Preheat oven to 350°F. Line a 13x9x2" metal baking pan with parchment paper and grease with butter. Whisk flour, baking powder, and salt in a medium bowl to blend. Whisk egg yolks, 1/2 cup sugar, oil, and 1/2 cup water in a large bowl. Beat in flour mixture. Stir in coconut. Using an electric mixer fitted with clean, dry beaters, beat egg whites in another medium bowl until soft peaks form. Gradually beat in remaining 1/4 cup sugar. Fold into batter just to blend. Pour into prepared pan and bake until puffed, lightly golden, and a tester inserted into center of cake comes out clean, about 30 minutes. Let cool in pan on rack (cake may fall slightly).
2

Instruction 2

Set a strainer over a large bowl; set aside. Combine pineapple, sugar, and 3 cups water in a saucepan and bring to a boil, stirring to dissolve sugar. Purée in a blender until smooth. Pour through strainer; press on solids to extract as much liquid as possible; discard solids. Stir in rum and lime juice. Process in an ice cream maker according to manufacturer's instructions.
3

Instruction 3

Preheat oven to 325°F. Combine sugar, salt, and 3/4 cup water in a small saucepan and bring to a boil. Reduce heat to medium and stir in nuts. Cook for 5 minutes, stirring occasionally. Strain, then transfer nuts to a parchment paper-lined baking sheet. Cook until golden and roasted, 10-12 minutes. Let cool.
4

Instruction 4

In a stand mixer fitted with a whisk attachment, beat egg whites with cream of tartar on low speed until foamy. With machine running on medium speed, gradually add sugar, 1 tablespoon at a time.
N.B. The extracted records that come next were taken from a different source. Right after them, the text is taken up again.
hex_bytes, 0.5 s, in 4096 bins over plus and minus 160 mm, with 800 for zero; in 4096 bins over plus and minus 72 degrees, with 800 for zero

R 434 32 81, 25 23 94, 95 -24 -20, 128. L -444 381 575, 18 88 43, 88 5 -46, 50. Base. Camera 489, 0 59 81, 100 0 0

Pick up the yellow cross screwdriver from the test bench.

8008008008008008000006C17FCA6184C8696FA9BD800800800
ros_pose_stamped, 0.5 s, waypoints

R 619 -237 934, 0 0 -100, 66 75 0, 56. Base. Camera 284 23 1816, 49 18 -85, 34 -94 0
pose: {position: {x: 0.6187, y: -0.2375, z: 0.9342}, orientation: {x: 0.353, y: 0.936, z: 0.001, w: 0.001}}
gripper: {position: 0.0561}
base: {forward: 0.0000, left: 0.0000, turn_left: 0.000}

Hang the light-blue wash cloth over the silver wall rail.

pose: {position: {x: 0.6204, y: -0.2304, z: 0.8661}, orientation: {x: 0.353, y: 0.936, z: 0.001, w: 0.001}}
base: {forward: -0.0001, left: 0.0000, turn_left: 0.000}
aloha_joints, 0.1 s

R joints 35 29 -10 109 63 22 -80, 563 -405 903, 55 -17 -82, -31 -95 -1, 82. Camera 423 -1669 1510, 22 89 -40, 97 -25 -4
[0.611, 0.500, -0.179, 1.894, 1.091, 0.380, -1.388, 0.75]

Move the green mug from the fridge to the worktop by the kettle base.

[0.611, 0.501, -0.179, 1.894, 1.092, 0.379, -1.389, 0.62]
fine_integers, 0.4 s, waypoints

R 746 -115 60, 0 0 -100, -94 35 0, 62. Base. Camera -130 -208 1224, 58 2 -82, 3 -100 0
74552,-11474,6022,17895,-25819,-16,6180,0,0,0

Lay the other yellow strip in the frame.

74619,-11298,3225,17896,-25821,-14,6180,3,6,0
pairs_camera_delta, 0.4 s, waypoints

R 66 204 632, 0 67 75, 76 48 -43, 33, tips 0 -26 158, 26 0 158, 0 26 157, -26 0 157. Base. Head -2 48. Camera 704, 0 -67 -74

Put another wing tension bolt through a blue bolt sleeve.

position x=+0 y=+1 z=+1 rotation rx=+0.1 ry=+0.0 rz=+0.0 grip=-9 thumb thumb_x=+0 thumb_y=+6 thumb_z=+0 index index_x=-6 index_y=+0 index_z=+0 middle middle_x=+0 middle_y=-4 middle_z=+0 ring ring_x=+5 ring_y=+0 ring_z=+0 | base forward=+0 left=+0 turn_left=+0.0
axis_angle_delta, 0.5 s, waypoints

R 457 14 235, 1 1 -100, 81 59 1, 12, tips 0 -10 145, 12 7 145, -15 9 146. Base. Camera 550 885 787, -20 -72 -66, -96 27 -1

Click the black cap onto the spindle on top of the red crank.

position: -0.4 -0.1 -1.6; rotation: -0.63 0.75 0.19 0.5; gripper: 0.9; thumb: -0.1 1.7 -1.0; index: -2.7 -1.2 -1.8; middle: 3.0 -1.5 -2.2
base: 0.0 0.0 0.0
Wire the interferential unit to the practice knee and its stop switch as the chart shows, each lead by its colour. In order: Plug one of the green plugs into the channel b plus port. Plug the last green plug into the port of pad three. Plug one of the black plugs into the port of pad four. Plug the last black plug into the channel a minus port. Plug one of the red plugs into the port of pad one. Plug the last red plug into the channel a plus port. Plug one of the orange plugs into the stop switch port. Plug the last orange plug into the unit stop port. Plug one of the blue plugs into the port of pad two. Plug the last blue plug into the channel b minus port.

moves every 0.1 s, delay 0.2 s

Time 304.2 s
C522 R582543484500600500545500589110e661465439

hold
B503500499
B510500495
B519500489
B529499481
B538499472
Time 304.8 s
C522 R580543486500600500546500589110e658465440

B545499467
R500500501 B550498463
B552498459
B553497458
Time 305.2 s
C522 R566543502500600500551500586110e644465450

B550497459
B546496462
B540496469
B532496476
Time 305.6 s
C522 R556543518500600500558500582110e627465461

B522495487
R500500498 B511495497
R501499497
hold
Add rum and xanthan gum (if using); continue beating until firm peaks form.
5

Instruction 5

Invert cake onto a work surface; peel off parchment. Using a ramekin as a guide, cut cake into 6 rounds, so that each will fit into an 8-ounce ramekin.
6

Instruction 6

Working with 1 ramekin at a time, spoon 3/4 cup sorbet into ramekin; smooth top and place 1 cake round over, pressing to adhere; immediately transfer to freezer. Repeat with remaining ramekins. Freeze for 4 hours.
7

Instruction 7

Run a thin knife around 1 ramekin. Invert onto a work surface. Spread 1 scant cup meringue over top and sides of cake with an offset spatula. Transfer to a rimmed baking sheet and freeze for 30 minutes. Repeat with remaining cakes and meringues; add each to rimmed baking sheet in freezer. DO AHEAD: Assembled cakes can be made 3 days ahead. Cover and keep frozen.
8

Instruction 8

Preheat oven to 450°F. Transfer cakes on sheet pan to oven. Bake until meringue is toasted, 1-2 minutes. Using a large spatula, transfer cakes to plates. Spoon passion fruit juice and pulp around plate. Sprinkle lime zest over meringue. Garnish with macadamia nuts, if using.